Pollution is also a factor. “Pollution particles increase sensitivity to allergens,” Carter says. If you live on a street with heavy vehicle or bus traffic—something that’s a lot more likely in a city or suburb than in a rural setting—that exposure isn’t doing your immune function any favors. On the other hand, exposure to agricultural pesticides may be a serious health risk for people in rural communities.

Finally, when it comes to your built-in defenses against colds and flu, catching other people’s sick germs can gradually build up your resistance to those pathogens, Carter says.

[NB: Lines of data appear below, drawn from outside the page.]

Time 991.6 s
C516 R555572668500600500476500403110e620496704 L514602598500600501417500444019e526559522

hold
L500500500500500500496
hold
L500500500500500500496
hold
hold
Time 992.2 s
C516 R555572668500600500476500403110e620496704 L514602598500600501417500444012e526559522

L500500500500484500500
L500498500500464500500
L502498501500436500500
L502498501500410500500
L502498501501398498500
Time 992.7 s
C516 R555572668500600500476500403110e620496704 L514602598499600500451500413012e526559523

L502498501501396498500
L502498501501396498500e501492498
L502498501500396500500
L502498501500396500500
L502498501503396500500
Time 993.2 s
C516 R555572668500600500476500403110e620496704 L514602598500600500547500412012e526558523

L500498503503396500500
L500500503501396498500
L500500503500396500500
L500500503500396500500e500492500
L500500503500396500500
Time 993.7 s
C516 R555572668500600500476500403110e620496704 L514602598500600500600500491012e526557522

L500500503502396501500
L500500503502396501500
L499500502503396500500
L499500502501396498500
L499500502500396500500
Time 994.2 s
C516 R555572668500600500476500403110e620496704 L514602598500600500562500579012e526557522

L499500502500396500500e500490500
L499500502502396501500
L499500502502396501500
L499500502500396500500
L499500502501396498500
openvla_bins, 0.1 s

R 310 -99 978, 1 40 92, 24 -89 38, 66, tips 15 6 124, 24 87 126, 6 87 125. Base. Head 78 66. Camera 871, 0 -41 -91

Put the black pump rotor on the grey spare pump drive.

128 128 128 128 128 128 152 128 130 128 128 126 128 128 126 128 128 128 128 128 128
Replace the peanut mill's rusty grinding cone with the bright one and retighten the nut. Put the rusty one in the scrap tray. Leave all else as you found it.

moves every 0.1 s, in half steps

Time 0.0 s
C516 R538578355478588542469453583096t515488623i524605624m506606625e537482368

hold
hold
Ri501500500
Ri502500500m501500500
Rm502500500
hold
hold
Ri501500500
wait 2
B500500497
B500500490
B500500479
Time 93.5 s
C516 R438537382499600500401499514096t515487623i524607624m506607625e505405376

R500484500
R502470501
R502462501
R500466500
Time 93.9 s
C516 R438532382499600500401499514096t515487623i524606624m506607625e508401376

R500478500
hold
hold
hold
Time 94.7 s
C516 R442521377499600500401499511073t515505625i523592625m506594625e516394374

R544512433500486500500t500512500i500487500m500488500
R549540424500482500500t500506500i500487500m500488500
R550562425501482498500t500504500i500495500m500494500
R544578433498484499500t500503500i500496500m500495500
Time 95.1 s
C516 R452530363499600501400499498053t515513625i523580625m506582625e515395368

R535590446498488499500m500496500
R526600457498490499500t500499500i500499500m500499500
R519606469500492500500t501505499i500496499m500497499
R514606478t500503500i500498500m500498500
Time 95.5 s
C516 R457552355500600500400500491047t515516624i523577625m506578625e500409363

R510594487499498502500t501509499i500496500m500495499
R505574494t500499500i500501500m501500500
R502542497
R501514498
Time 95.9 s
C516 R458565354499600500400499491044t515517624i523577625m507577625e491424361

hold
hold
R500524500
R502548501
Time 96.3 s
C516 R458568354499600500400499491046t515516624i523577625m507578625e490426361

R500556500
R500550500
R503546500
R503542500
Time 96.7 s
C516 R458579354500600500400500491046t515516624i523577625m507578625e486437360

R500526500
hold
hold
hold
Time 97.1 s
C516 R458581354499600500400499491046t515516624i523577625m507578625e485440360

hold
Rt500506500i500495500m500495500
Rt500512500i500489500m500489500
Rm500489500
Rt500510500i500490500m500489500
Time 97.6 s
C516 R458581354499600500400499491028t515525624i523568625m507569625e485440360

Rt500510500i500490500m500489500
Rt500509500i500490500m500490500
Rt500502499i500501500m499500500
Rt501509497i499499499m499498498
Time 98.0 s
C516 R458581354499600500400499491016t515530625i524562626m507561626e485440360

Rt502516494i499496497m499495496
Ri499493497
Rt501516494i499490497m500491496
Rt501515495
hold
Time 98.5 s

“Once you catch a viral illness, your body builds up immunity to that virus so you can’t get it again,” she says. If you’re riding the subway every day in a city, you’re probably more likely to be exposed to illness-causing pathogens than someone living in a more isolated locale. But there are more than 200 common cold viruses, Carter adds, so trying to catch them all to make yourself impervious isn’t really a workable option. Still, it’s nice to know the colds you’ve had to deal with can’t strike you down a second time.

Put all this together and what do you get? A lot of unanswered questions. “I hear parents saying they’re going to move to a farm to protect their kids from allergies, and that makes me worry,” Matsui says. “I think the data supports the idea that living in a sterile environment is bad, but when you try to transfer findings from a population level to an individual, I think that is fraught.”

“There are some things in rural environments that seem to be protective—especially early in life—but the same is true of some things in urban environments,” she adds. To underscore just how much a person’s risk for immune issues can vary even within a single urban environment, consider a recent New York City report that found rates of asthma among school-aged kids ranges from 3 percent to 19 percent depending on the youngster’s neighborhood.

Staying away from pollution and pesticides is a good idea. And exposing young kids to pets, gardens, and other safe sources of immune-boosting microbes also seems to be beneficial. But if you’re wondering whether your city, suburban, or rural ’hood is doing your immune system any favors, experts today have few cut-and-dry answers.